Beating and jailing of non-violent activists followed by protest in front of Belgrade Central Prison; “Stop the Violence”; activist Igor Šljapić protesting in Belgrade ; Poto: Nemanja Pančić / Kamerades

The conduct of the courts in many of the cases gives reason for concern. If the word of the activist is against the word of the police officer, the court will trust the police officer “because he doesn’t have a reason to lie”. Even when recordings of disputed events exist – both from protests and evictions – courts give priority to police officers’ statements that contradict the video evidence.
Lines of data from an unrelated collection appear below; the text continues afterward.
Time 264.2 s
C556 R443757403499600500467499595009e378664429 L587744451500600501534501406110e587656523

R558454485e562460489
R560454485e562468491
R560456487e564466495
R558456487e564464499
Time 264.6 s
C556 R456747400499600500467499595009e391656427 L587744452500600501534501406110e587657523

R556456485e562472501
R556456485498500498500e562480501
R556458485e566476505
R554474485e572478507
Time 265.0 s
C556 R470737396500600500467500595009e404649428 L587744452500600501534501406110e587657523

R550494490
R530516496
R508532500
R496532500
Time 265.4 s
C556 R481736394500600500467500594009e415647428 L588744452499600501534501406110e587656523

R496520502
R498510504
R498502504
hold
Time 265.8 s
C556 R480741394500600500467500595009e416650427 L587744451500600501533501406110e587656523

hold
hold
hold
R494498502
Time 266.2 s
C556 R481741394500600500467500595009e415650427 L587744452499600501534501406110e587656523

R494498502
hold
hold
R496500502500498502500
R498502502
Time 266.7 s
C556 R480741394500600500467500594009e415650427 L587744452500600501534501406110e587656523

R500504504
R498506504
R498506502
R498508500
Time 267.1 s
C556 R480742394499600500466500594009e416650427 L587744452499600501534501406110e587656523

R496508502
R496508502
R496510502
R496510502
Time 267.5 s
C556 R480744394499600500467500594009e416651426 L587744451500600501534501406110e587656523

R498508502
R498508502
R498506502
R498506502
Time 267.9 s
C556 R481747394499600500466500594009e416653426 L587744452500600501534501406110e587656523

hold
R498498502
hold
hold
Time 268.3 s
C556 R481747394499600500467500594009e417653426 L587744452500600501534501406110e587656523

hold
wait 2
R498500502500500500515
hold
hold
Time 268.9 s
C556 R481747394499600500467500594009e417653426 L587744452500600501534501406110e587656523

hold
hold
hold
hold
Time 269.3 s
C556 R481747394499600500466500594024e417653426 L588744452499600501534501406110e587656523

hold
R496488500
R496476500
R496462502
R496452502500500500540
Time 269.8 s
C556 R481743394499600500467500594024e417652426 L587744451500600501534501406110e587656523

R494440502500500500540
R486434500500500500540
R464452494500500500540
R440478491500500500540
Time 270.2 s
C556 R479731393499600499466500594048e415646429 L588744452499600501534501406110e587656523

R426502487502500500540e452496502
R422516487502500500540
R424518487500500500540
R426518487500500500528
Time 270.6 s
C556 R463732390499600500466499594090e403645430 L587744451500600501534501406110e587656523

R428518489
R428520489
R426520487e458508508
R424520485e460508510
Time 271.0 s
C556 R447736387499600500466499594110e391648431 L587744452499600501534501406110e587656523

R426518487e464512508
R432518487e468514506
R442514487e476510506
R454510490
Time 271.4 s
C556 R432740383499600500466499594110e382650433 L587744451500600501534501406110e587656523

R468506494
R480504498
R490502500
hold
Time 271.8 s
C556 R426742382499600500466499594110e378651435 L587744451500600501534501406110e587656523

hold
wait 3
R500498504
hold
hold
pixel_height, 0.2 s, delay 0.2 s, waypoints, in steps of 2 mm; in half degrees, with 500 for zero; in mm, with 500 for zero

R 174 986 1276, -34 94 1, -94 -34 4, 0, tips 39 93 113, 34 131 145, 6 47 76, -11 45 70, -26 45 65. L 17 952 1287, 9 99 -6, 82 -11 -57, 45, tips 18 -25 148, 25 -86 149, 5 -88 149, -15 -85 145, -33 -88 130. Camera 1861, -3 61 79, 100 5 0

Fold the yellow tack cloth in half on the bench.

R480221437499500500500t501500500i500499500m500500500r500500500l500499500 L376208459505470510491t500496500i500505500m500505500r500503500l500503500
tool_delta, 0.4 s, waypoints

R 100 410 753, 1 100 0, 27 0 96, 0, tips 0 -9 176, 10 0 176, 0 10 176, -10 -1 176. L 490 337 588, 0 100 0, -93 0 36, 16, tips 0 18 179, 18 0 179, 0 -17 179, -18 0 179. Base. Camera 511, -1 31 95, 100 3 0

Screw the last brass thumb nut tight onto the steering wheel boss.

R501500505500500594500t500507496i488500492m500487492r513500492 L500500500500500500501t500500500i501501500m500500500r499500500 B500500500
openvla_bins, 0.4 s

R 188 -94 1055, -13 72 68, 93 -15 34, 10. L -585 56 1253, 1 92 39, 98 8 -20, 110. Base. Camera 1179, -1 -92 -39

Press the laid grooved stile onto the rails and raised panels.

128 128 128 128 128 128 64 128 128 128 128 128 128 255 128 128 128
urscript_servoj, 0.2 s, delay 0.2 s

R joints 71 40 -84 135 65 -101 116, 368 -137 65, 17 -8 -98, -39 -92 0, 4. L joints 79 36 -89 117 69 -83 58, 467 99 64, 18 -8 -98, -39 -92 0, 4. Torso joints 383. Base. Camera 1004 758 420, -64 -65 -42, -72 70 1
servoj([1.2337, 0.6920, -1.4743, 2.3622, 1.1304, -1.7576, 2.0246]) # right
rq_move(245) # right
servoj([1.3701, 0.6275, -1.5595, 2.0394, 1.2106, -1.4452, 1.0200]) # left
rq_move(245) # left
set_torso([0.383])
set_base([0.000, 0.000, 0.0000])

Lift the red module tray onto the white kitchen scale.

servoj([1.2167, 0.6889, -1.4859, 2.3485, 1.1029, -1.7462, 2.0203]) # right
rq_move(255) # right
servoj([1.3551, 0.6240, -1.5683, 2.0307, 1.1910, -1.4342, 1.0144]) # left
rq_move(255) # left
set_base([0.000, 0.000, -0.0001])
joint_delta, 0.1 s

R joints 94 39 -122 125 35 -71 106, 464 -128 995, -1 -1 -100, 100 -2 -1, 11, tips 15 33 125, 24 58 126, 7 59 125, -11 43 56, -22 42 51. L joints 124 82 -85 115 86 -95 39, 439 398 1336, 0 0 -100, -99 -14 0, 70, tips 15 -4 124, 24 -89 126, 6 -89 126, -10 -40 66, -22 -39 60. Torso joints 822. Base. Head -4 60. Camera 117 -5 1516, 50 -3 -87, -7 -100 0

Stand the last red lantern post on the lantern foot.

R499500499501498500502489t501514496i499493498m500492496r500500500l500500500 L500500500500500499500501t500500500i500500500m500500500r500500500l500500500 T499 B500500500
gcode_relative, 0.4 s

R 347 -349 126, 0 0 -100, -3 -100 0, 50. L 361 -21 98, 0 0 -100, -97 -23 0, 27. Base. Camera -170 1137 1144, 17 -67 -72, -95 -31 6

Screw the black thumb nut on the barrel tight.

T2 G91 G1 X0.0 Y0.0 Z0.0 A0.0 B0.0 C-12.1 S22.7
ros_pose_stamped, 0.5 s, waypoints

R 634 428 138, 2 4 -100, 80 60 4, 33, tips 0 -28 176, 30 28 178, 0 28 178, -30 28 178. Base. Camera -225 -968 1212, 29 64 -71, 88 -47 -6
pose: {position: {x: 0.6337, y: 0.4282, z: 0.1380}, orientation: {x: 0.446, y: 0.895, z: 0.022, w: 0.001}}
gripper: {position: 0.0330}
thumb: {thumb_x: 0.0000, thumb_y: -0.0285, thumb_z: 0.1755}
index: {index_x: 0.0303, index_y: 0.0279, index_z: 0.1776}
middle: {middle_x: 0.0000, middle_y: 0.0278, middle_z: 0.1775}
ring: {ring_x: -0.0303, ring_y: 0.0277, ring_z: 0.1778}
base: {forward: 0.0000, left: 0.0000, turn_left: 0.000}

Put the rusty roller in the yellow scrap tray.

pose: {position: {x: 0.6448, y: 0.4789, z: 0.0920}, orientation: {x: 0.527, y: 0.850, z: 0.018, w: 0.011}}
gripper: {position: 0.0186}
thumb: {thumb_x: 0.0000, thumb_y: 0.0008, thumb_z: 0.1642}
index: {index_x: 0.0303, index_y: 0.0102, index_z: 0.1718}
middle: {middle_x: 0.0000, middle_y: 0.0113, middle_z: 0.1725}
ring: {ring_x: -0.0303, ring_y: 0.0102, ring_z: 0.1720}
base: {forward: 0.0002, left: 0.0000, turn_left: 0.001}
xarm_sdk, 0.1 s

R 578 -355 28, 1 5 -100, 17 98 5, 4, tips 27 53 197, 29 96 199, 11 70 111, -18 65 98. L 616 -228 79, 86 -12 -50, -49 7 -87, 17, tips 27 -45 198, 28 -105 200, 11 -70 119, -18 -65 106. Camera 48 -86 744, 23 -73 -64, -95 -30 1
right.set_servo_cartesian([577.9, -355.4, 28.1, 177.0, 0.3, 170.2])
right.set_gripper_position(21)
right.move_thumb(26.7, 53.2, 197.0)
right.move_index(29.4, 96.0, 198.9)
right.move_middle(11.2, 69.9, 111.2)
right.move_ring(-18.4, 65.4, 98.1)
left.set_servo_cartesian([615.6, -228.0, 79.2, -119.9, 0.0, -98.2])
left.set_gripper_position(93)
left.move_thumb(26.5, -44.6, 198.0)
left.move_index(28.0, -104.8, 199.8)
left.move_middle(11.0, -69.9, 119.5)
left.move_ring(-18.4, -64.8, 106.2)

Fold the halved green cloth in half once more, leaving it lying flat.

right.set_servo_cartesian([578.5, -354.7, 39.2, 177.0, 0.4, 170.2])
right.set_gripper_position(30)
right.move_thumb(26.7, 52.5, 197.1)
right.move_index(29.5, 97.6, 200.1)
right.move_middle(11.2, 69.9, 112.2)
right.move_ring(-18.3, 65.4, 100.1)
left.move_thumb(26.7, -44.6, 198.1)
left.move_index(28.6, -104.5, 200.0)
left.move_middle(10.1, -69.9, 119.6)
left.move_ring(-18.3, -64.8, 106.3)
Such acts do not only openly belittle the activists, but also undermine societal trust in the legal system, which further intimidates and discourages people from getting involved in various activist initiatives.

The urgency with which the courts act in punishing those who insulted police officers is striking, especially when contrasted to the cases of dozens of activists and journalists who do not only suffer insults on an almost daily basis, but also face threats that, as a rule, remain unprocessed.

It seems that most of those who did cause riots at the July protests will remain unprocessed. As Miran Pogačar points out, in Novi Sad, plainclothes police officers kept to the side and calmly watched the vandals disturbing public order; the rioters who, according to him, are controlled by the SNS.

Although the Serbian President characterized these protests as ultra-rightist, the fact that the left-wing activists were subjected to arrests and police brutality deny that. It is also obvious that Vučić’s addressed his “Western partners” in that “clarification”, given that his regime doesn’t have a problem with ultra-right groups, and controls and uses many of them according to its needs – which was undoubtedly the case at these protests as well.

Through arrests at protests, fines, non-prosecution of physical attacks and violations of activists’ rights, the state is sending a message to people gathered in the Joint Action Roof Over Your Head that it would be better for them to give up. The suffocation of the activism of this collective should be understood as part of a broader trend of the regime’s reckoning with activists and NGOs, but also as part of neoliberal reforms, class stratification and the processes of putting public institutions at the service of private interests – those of the creditors, bailiffs, and, crucially, political parties and individuals in power.

We have yet to face the consequences of the coronavirus pandemic and the accompanying economic crisis in the months ahead. It is almost certain that a new wave of protests and social revolt will follow in the fall. With that in mind, what happened during the July protests can be interpreted as a kind of warning addressed at the activists and an announcement by the regime that it will not hesitate to use open force.

As the protests in front of the prison showed, after which the activists were released, public pressure and the most massive solidarity with the endangered are the best resistance to repression.